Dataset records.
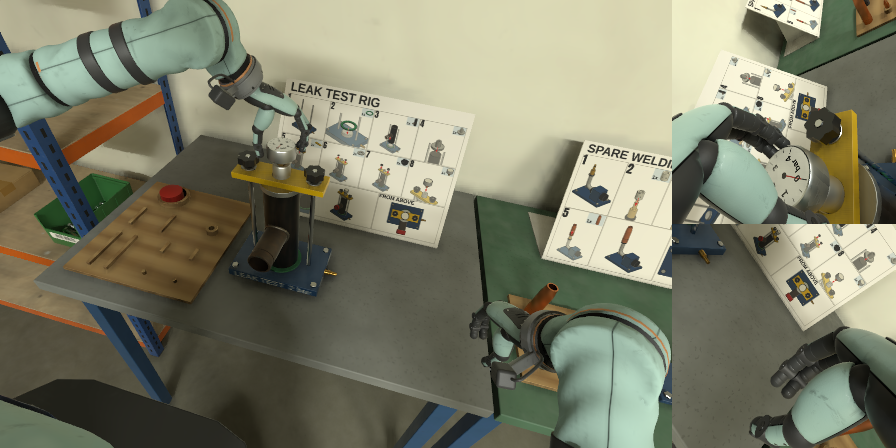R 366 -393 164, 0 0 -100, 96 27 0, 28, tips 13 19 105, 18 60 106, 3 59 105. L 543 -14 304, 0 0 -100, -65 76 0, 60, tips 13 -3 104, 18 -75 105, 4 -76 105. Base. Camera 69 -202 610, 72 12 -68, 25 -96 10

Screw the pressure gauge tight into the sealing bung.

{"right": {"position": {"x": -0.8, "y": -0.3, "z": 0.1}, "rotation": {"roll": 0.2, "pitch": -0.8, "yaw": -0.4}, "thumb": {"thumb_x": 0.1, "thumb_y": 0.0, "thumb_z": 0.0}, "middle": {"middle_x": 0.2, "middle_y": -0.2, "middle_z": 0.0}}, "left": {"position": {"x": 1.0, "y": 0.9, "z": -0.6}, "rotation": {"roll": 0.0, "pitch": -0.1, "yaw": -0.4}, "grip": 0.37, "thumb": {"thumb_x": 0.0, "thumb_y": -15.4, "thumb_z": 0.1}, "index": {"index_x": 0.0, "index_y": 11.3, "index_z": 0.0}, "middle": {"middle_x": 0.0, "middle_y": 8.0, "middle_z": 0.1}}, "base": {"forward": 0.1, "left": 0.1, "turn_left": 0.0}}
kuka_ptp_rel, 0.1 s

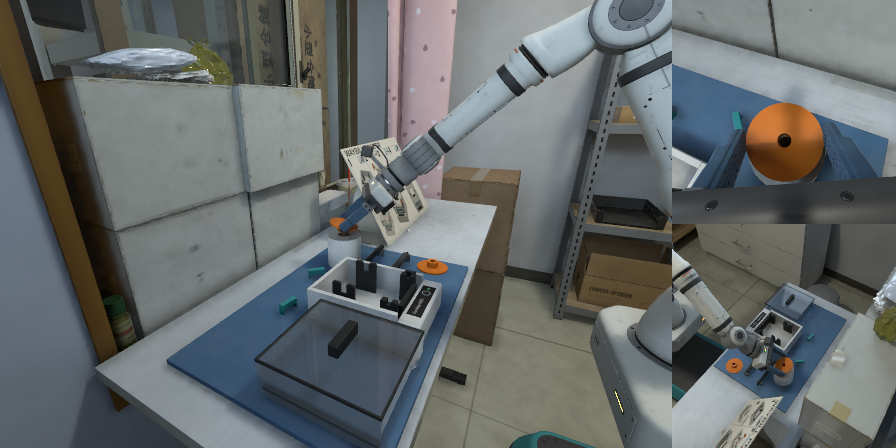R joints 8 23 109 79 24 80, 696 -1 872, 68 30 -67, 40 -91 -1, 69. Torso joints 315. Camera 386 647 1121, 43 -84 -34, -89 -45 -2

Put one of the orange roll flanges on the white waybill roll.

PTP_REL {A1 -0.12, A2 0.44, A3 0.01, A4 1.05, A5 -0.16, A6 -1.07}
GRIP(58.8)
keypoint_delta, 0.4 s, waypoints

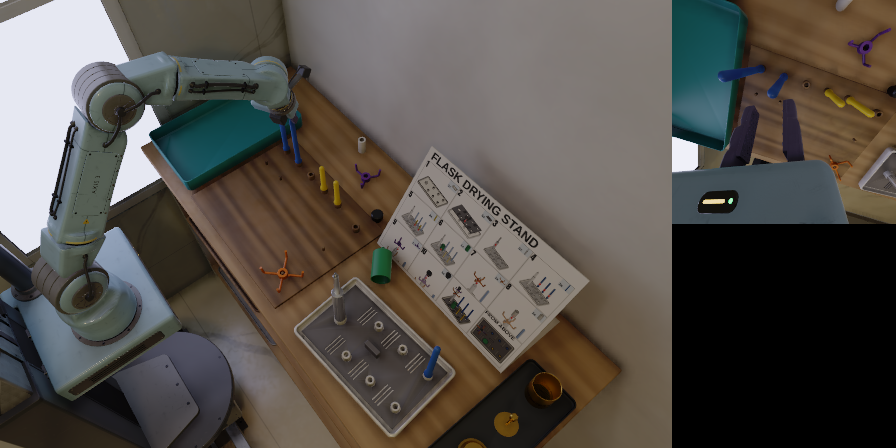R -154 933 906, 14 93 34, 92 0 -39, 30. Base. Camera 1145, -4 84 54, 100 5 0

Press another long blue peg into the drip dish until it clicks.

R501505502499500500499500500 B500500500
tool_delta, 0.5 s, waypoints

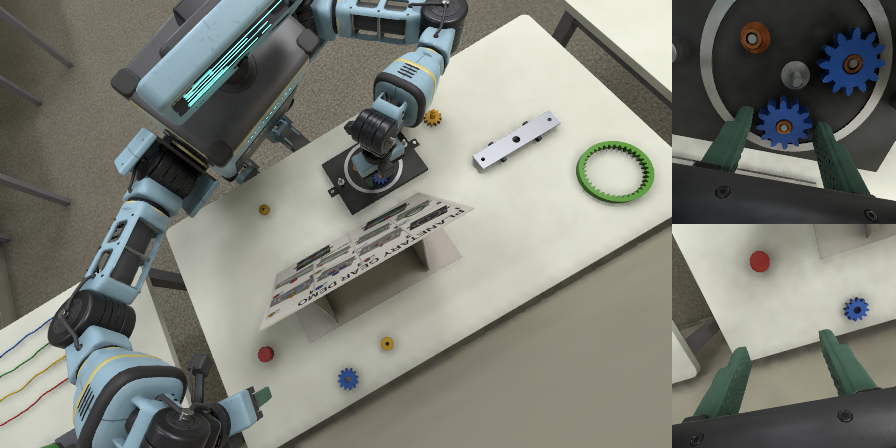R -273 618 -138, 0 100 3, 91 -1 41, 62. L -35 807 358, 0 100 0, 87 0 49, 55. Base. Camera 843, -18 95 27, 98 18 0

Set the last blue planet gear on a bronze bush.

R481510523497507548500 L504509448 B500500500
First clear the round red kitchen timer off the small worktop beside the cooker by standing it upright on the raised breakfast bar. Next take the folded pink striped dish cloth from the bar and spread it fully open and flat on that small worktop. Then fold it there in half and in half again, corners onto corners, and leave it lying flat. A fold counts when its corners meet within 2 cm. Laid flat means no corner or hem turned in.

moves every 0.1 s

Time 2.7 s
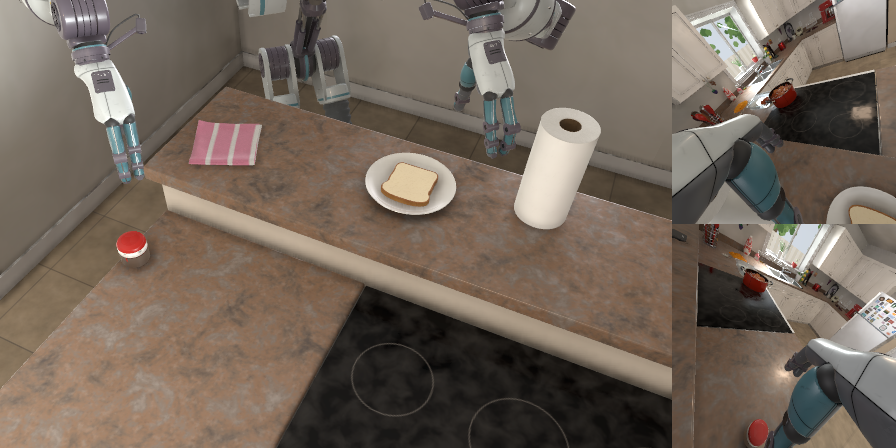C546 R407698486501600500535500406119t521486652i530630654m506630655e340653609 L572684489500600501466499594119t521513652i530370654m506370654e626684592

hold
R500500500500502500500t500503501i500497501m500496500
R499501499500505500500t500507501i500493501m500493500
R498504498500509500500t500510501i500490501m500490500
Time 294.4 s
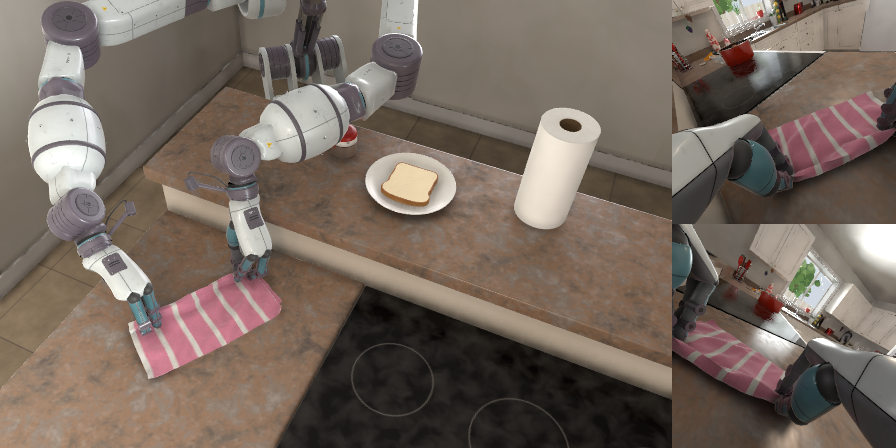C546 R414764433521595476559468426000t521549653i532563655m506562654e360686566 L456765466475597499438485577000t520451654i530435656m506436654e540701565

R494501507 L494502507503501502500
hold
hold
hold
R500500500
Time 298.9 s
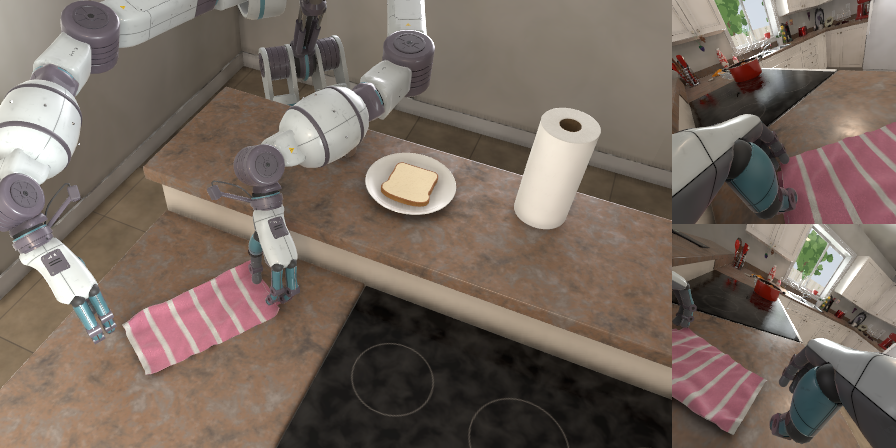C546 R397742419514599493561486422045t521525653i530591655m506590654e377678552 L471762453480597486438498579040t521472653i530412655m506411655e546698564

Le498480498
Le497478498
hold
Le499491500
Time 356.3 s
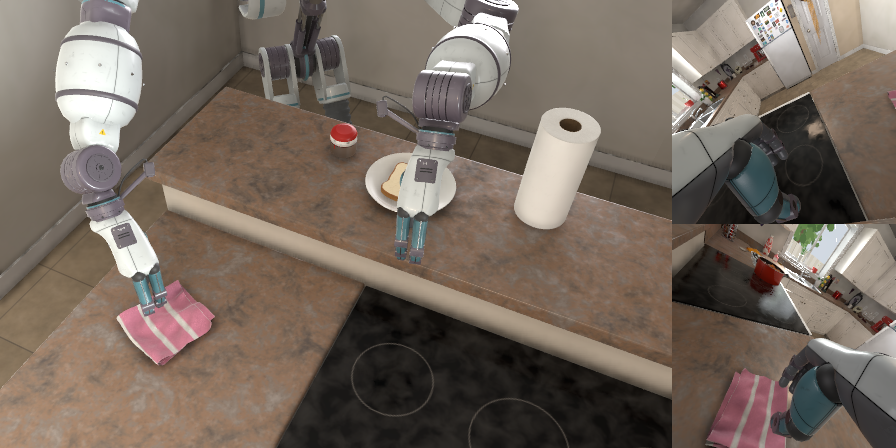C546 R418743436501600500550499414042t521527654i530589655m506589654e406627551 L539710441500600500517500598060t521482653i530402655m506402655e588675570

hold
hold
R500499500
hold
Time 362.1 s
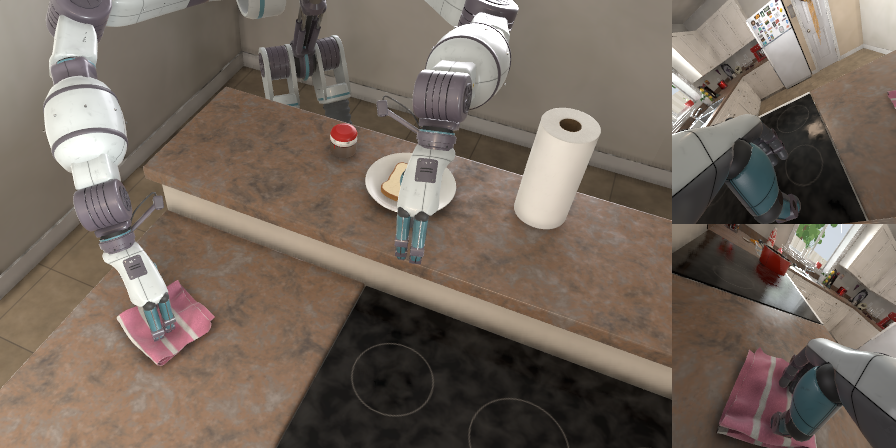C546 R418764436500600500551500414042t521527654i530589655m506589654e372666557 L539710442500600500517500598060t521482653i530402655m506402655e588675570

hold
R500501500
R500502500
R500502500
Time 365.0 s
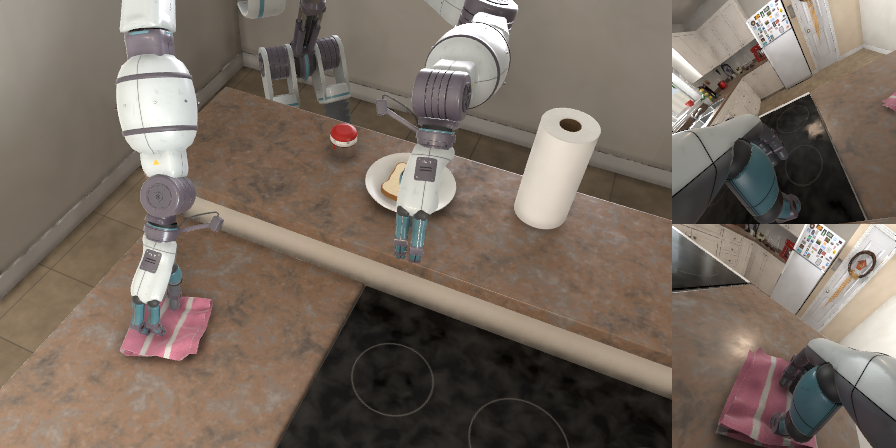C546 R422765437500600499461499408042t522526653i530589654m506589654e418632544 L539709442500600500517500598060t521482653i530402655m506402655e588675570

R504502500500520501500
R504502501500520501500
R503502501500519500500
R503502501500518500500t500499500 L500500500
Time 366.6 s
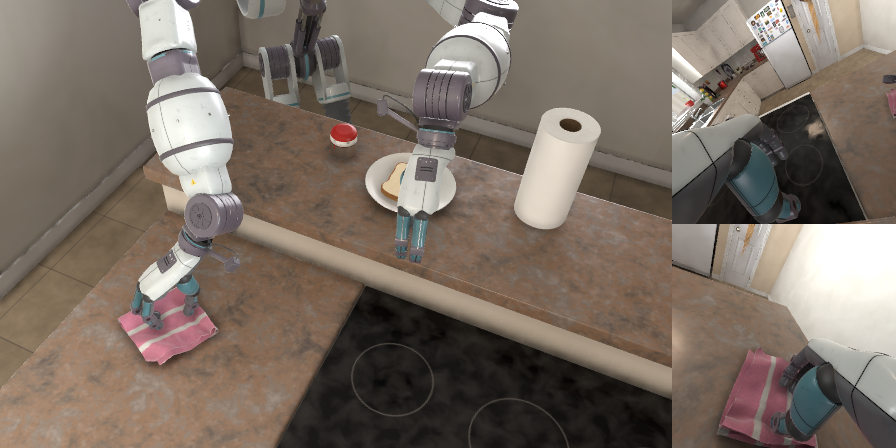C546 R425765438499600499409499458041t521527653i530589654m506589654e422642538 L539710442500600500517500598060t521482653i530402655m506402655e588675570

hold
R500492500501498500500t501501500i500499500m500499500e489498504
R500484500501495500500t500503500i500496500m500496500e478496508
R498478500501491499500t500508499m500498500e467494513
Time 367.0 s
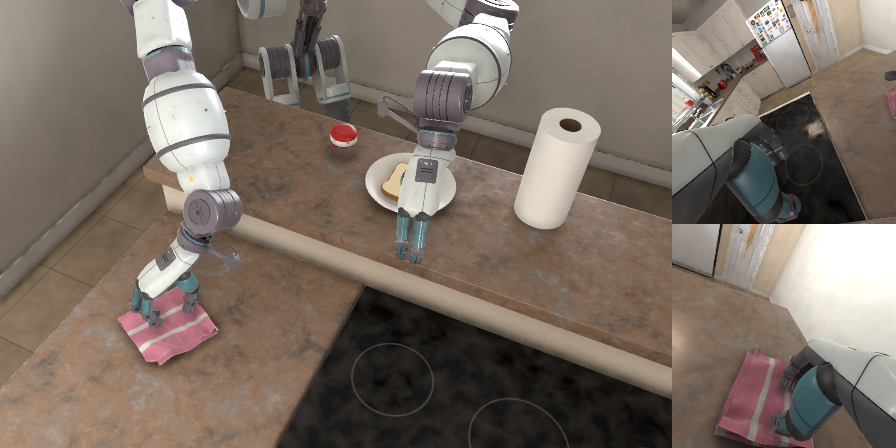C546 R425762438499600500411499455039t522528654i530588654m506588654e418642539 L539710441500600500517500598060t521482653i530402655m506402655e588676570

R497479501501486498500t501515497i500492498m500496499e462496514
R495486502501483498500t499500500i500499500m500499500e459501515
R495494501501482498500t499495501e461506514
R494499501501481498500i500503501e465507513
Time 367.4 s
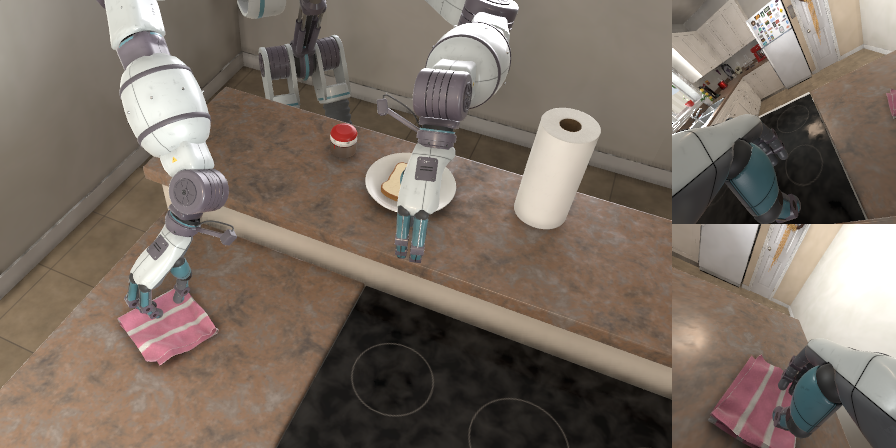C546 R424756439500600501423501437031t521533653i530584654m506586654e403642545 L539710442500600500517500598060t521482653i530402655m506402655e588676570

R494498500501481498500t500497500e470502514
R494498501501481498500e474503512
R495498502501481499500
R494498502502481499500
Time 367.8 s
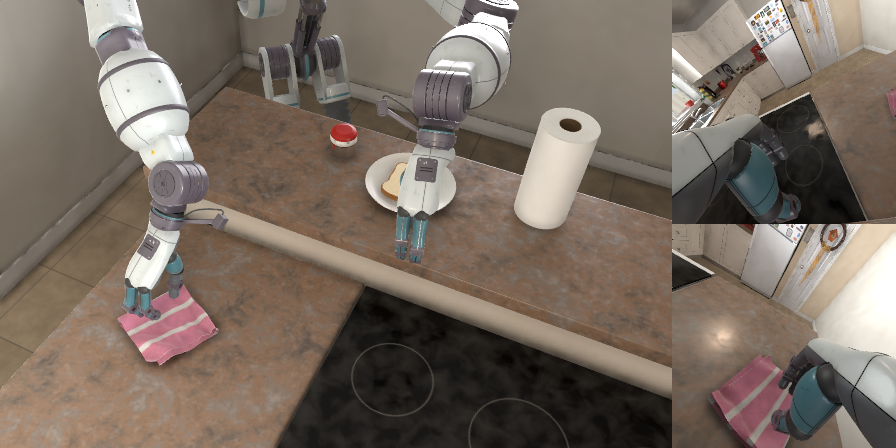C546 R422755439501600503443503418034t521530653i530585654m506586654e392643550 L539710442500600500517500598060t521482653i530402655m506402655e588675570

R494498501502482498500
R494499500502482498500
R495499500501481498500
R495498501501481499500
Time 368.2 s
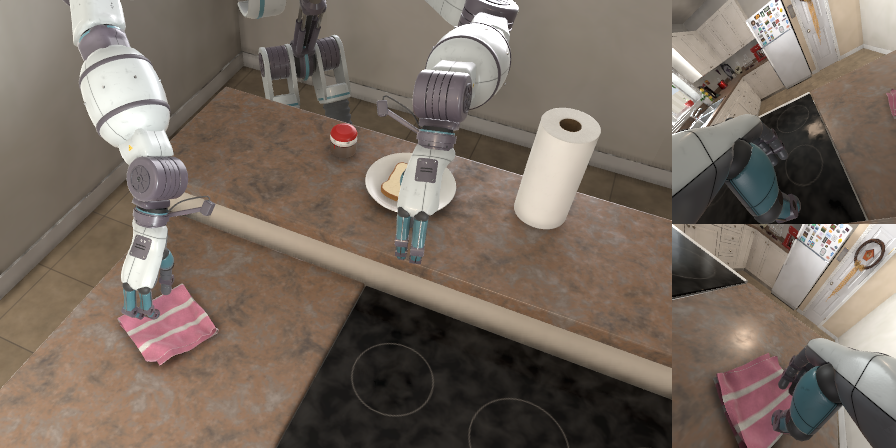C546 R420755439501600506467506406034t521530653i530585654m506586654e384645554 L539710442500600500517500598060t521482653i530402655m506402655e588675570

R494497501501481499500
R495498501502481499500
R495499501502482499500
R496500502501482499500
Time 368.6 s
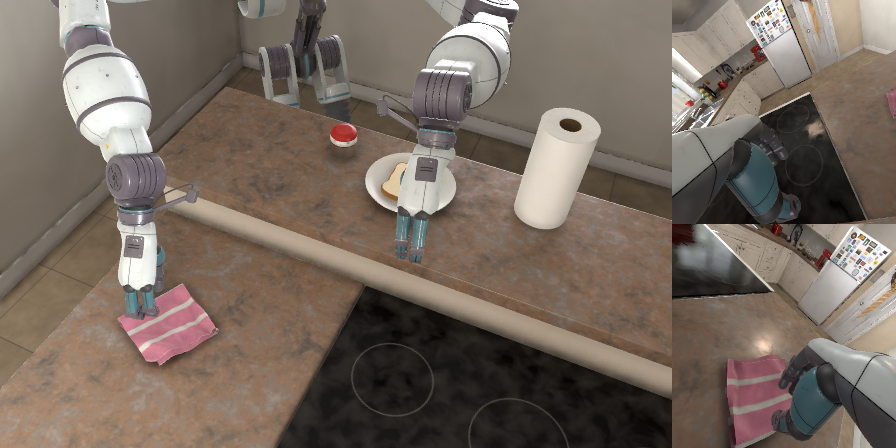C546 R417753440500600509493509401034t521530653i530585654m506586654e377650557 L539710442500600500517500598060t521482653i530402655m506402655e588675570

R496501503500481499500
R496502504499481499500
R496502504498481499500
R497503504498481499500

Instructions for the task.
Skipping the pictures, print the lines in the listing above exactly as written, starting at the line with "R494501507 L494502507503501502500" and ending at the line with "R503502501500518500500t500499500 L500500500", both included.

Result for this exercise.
R494501507 L494502507503501502500
hold
hold
hold
R500500500
Time 298.9 s
C546 R397742419514599493561486422045t521525653i530591655m506590654e377678552 L471762453480597486438498579040t521472653i530412655m506411655e546698564

Le498480498
Le497478498
hold
Le499491500
Time 356.3 s
C546 R418743436501600500550499414042t521527654i530589655m506589654e406627551 L539710441500600500517500598060t521482653i530402655m506402655e588675570

hold
hold
R500499500
hold
Time 362.1 s
C546 R418764436500600500551500414042t521527654i530589655m506589654e372666557 L539710442500600500517500598060t521482653i530402655m506402655e588675570

hold
R500501500
R500502500
R500502500
Time 365.0 s
C546 R422765437500600499461499408042t522526653i530589654m506589654e418632544 L539709442500600500517500598060t521482653i530402655m506402655e588675570

R504502500500520501500
R504502501500520501500
R503502501500519500500
R503502501500518500500t500499500 L500500500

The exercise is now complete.